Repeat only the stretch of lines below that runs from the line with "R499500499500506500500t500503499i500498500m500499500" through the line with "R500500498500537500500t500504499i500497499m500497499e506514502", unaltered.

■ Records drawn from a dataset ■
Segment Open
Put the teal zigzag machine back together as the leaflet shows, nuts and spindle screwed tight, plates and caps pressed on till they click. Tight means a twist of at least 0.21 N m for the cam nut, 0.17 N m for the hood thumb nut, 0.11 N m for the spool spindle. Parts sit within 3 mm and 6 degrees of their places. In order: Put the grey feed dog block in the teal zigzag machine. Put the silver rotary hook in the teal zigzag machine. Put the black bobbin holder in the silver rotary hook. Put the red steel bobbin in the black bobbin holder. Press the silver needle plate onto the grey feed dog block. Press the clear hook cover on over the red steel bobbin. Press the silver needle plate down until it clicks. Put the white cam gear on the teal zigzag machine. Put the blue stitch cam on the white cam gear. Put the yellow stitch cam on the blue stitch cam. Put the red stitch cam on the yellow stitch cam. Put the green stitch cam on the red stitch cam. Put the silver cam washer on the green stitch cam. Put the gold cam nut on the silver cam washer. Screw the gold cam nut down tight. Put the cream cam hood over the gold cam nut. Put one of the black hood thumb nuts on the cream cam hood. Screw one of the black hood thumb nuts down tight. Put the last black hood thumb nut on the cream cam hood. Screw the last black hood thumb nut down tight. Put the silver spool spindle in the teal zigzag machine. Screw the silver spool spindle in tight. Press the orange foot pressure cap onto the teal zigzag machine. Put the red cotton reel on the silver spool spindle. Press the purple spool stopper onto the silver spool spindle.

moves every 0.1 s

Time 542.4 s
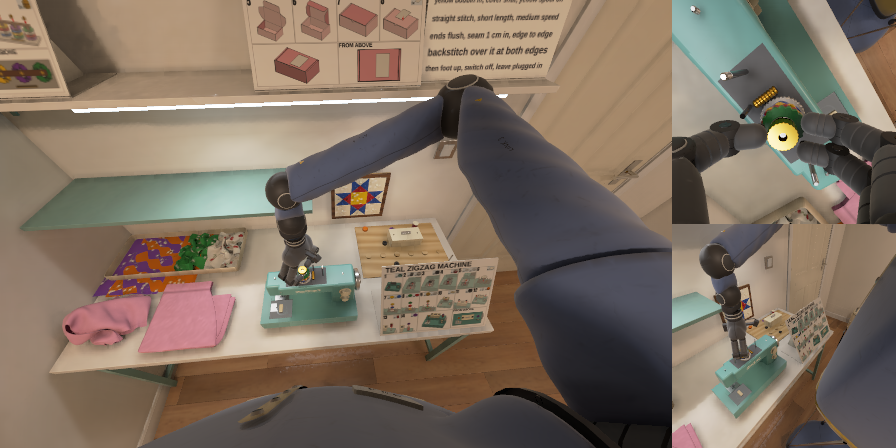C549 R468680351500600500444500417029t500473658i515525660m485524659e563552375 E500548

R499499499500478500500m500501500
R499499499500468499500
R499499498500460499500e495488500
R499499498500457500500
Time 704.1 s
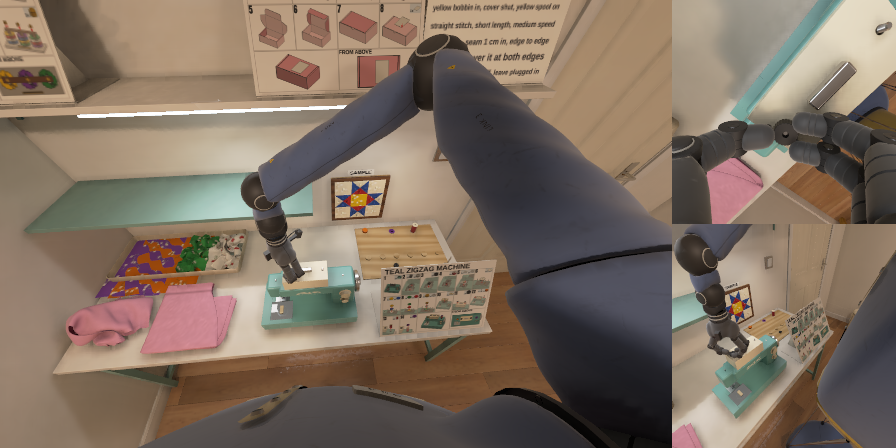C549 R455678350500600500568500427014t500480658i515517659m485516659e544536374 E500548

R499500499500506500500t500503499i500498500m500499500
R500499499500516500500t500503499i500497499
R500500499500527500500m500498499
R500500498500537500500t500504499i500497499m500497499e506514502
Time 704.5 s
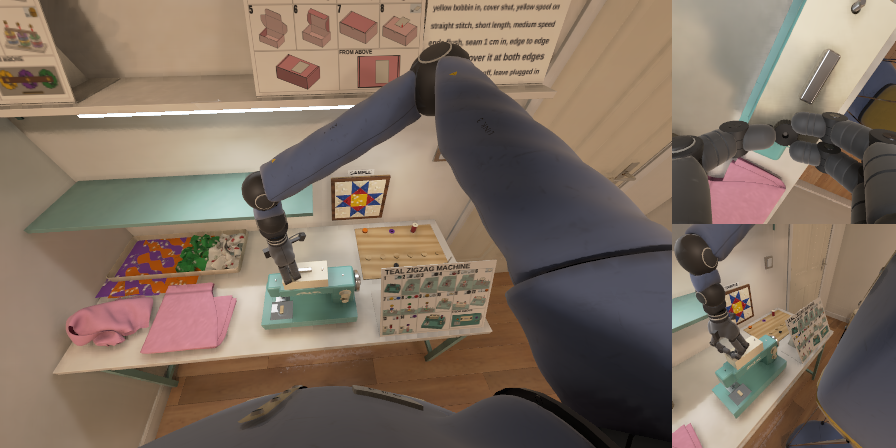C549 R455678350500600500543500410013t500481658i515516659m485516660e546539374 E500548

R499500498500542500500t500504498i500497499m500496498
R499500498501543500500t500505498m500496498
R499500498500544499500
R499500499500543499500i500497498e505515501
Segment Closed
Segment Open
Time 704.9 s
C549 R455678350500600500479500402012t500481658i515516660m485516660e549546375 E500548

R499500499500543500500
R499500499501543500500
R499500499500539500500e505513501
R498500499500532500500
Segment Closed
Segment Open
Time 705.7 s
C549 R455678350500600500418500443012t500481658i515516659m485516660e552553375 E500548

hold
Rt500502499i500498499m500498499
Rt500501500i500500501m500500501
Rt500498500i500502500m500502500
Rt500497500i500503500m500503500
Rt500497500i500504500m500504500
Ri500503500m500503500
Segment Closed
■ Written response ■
R499500499500506500500t500503499i500498500m500499500
R500499499500516500500t500503499i500497499
R500500499500527500500m500498499
R500500498500537500500t500504499i500497499m500497499e506514502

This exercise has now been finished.